Self-hitting in autistic people requires separate consideration because the behavior can serve entirely different functions. Repetitive movements like head-banging or hand-biting in autistic individuals, particularly those with higher support needs, often serve a communication purpose. When language is absent or insufficient, self-injurious behavior may be the most effective way to signal pain, discomfort, or an unmet need.

This is considered clinically distinct from the emotionally driven self-harm described above. In the autism context, the behavior is more closely related to sensory processing and communication than to the cycle of emotional distress, relief, and reinforcement that characterizes NSSI. That said, the line isn’t always clear. Autistic individuals can also experience emotional self-harm, and assuming all self-hitting is “just stimming” risks overlooking genuine distress. The key question is whether the behavior is intentionally self-directed to manage emotional pain or serving a sensory or communicative role.

Coping Strategies That Target the Same Urge

Because self-hitting often happens impulsively during emotional peaks, the most effective alternatives are ones that work fast. Dialectical behavior therapy (DBT) offers a set of skills specifically designed for moments when the urge to self-harm is strongest.

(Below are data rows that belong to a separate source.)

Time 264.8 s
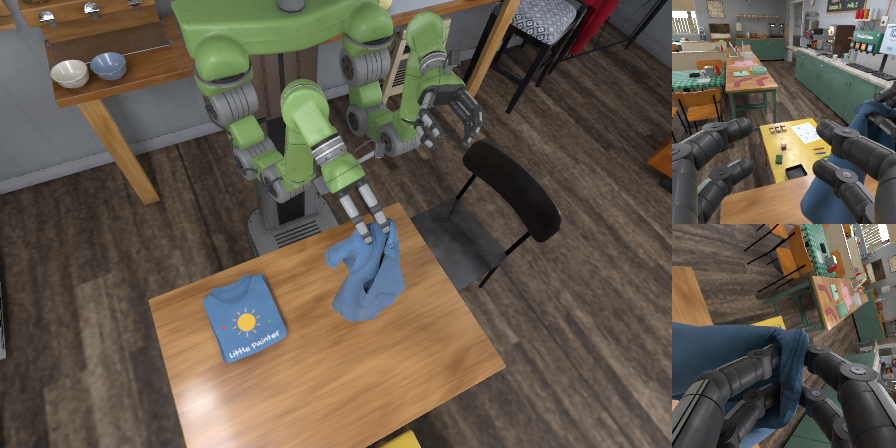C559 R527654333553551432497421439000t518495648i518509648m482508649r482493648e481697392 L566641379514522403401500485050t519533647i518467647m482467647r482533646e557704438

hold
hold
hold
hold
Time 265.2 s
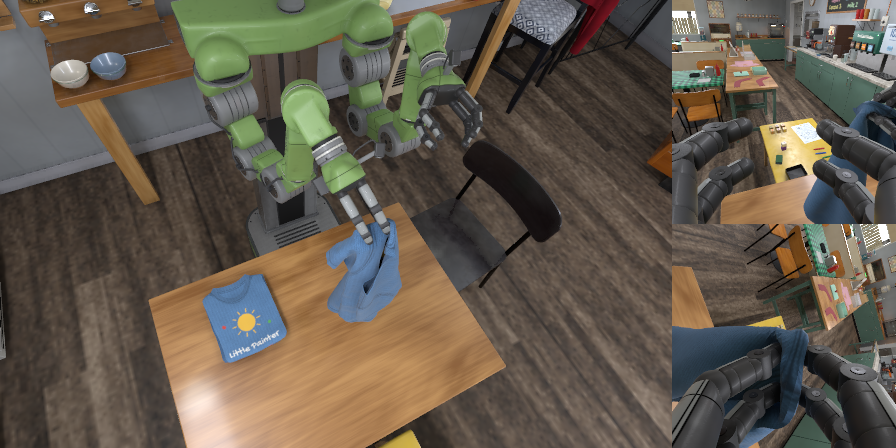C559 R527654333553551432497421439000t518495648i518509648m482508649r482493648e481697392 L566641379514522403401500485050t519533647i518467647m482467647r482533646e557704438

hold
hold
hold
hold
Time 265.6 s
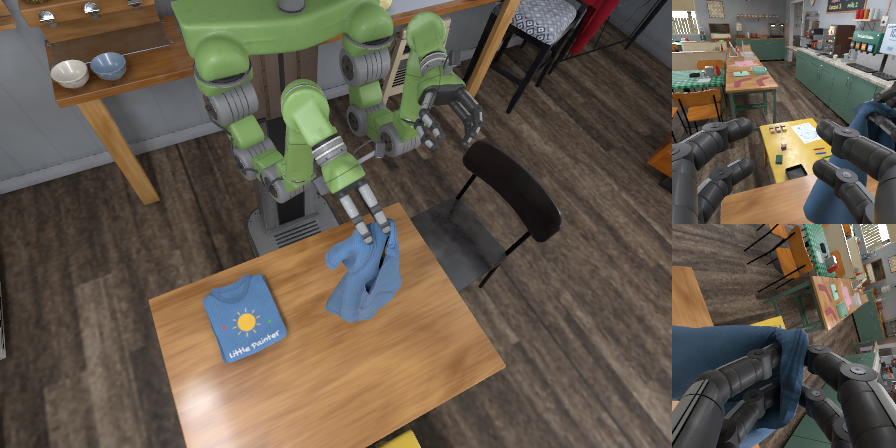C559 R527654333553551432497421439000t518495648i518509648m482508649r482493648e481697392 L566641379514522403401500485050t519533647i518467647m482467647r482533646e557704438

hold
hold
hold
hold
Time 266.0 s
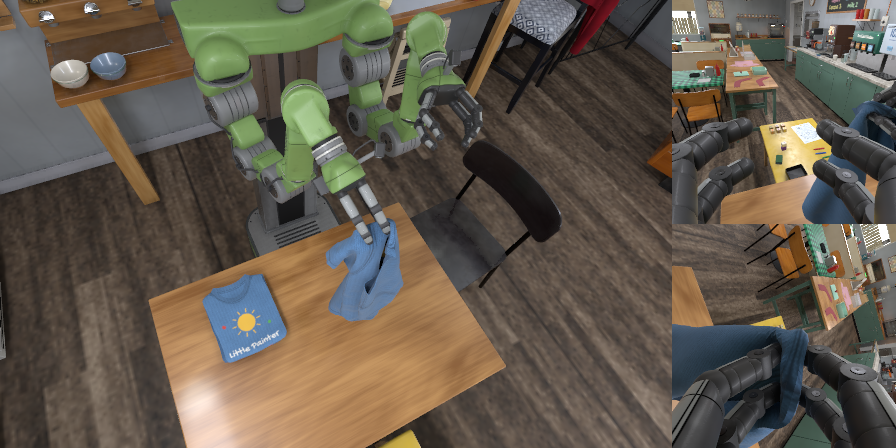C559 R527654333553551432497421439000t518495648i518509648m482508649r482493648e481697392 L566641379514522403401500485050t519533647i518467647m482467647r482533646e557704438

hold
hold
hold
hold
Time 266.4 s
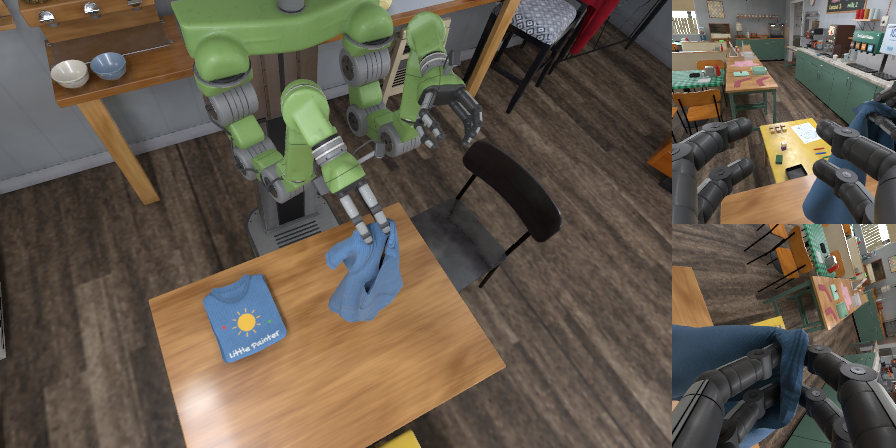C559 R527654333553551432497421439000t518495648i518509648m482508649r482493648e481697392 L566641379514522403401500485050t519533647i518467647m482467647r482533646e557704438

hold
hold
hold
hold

One of the most immediate is a technique that uses cold temperature to trigger a calming reflex. Placing something cold on your face, just below the eyes and along the sides of the nose, or submerging your face in a bowl of ice water for about 30 seconds while holding your breath, activates a reflex that slows heart rate and deepens breathing. The effect is rapid but temporary, so it works best as a bridge to other coping strategies.

Intense physical exercise can serve a similar function. When the urge to hit comes from a surge of anger or agitation, burning off that energy through sprinting, push-ups, or any vigorous movement channels the physical intensity without causing harm. Paced breathing (slow exhales that are longer than inhales) and deliberately tensing and relaxing muscle groups also help bring the body’s stress response down from its peak.

For people whose self-hitting is driven by the need to feel physical sensation, holding ice cubes, snapping a rubber band against the wrist, or taking a very cold shower can provide a strong sensory experience without causing injury. These aren’t permanent solutions, but they can interrupt the cycle long enough for the acute urge to pass.